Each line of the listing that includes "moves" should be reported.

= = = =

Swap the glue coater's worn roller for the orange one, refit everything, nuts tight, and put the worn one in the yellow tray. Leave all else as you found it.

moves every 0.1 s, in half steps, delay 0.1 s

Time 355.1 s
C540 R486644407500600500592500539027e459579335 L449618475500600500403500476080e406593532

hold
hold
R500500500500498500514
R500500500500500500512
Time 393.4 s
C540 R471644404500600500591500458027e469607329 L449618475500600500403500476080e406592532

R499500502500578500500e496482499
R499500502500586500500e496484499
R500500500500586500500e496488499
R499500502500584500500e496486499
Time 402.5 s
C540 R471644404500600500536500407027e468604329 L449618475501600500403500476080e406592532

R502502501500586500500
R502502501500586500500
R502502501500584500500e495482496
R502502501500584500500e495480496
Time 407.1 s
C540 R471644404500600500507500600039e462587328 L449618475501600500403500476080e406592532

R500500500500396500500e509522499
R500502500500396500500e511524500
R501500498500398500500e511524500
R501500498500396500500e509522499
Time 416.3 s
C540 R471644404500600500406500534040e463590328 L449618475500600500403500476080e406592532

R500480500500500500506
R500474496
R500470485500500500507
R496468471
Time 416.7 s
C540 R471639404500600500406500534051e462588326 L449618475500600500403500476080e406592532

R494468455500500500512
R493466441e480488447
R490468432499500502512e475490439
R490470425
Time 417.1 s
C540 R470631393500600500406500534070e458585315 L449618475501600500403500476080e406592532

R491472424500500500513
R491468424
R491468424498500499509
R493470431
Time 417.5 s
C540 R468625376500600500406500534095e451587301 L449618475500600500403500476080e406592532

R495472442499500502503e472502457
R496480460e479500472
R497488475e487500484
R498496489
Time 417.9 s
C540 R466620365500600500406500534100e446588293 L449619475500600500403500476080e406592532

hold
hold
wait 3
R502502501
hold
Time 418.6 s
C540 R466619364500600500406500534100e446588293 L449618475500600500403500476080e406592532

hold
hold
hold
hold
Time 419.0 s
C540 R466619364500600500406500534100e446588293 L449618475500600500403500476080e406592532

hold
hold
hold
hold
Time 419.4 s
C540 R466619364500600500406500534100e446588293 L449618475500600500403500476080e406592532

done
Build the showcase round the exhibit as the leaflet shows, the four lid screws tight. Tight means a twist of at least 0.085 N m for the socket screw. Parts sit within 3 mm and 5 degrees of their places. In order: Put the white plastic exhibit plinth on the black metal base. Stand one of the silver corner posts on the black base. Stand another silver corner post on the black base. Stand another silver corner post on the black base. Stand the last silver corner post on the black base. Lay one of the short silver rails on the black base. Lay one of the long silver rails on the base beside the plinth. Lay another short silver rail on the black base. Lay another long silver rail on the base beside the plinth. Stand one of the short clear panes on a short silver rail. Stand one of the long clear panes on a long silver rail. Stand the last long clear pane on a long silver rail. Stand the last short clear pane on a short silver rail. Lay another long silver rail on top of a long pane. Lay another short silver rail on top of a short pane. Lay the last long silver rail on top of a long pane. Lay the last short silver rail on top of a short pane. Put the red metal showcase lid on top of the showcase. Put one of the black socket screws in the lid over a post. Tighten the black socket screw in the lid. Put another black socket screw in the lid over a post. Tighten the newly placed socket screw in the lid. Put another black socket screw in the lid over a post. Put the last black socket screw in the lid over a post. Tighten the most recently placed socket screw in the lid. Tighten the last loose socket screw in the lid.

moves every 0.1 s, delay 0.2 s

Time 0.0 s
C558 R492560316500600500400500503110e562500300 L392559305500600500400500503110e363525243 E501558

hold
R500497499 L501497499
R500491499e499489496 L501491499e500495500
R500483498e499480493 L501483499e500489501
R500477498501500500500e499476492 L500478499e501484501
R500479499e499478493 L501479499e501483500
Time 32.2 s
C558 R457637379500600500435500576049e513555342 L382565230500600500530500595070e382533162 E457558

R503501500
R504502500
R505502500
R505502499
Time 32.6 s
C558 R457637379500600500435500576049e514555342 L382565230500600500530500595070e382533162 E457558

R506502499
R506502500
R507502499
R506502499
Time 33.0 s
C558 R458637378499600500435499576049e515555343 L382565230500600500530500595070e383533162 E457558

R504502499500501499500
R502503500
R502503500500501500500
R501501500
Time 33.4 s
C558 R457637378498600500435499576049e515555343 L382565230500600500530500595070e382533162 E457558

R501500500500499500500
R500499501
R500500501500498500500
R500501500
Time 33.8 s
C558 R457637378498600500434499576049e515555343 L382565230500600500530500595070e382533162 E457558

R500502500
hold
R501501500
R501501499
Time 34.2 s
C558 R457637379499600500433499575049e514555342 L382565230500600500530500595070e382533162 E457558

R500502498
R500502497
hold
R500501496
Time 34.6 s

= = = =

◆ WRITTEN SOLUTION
moves every 0.1 s, in half steps, delay 0.1 s
moves every 0.1 s, delay 0.2 s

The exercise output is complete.